Рогриан улыбнулся. Ему и в голову не пришло её осуждать. Он вырос среди людей, которые считали в порядке вещей заключать браки по расчёту, а брак по любви называли не иначе как эгоизмом и глупостью.

– Он был милым человеком, – проговорила Мэйт. – Я даже полюбила его со временем, и плакала, когда он умер. Это было похоже на любовь матери к сыну, хотя он и был старше меня. Я не любила его, как женщина любит мужчину. Как я люблю…

Она повернулась к Рогриану. Её лицо точно светилось изнутри, и в этот момент Рогриан позабыл о том, какой некрасивой показалась она ему в их первую встречу. Сейчас она была прекрасна, и он потянулся к ней, заключая её в объятия, готовый прошептать ей в ответ, что он тоже её любит…

– … лейтенанта Корвилла, – сказала она, и эти слова вонзились в Рогриана, как ледяные когти. Он замер, глядя на неё расширенными глазами. Чёрные глаза Мэйт вмиг утратили ясность и блеск, взгляд стал тягучим и тяжёлым, как дёготь. Левой рукой она притянула Рогриана к себе, а правая быстро, как змея, скользнула в сторону, выхватывая откуда-то из-под простыней короткий кривой кинжал.

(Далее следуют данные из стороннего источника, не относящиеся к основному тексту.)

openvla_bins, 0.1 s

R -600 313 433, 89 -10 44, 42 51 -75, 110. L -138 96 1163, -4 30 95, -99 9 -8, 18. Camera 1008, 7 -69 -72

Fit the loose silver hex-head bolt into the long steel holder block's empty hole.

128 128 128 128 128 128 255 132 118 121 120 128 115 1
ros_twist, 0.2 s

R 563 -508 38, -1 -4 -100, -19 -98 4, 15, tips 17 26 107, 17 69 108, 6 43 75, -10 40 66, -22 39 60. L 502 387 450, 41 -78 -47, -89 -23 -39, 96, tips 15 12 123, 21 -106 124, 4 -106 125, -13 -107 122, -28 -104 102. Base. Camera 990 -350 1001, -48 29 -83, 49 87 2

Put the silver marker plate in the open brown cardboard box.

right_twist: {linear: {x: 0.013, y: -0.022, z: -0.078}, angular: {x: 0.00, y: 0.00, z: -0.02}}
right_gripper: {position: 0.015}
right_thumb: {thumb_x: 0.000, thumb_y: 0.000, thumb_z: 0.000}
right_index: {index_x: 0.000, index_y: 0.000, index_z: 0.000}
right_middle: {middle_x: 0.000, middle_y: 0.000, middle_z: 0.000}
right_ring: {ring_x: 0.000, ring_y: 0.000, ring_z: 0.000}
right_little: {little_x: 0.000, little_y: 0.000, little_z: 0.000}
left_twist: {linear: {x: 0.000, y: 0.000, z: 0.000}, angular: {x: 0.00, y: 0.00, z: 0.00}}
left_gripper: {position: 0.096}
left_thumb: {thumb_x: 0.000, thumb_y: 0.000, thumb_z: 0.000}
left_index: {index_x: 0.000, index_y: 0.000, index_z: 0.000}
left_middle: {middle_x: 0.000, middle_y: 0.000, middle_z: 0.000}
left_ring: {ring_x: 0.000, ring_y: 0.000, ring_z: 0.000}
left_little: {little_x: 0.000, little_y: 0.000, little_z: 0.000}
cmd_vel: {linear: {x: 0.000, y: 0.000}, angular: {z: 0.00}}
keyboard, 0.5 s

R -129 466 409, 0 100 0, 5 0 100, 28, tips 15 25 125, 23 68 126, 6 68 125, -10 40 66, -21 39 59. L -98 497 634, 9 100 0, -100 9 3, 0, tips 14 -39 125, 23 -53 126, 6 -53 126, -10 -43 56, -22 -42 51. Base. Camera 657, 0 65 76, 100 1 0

Рогриан уловил лишь проблеск металла – и его чувства исчезли. Как тогда, на Ореховой улице, когда прозвучал взрыв, он перестал быть испуганным человеком и превратился в машину. Мышцы действовали быстрее разума, и он перехватил руку Мэйт на полпути, как совсем недавно, во время танца, но на этот раз жёстче, грубее, выворачивая тонкое запястье. Мэйт яростно вскрикнула, свободная рука взметнулась вверх, острые ногти нацелились Рогриану в лицо. Но он был быстрее. В одно мгновение он выхватил кинжал из ослабевших пальцев, которые недавно целовал с такой страстью, и вонзил его в грудь женщины.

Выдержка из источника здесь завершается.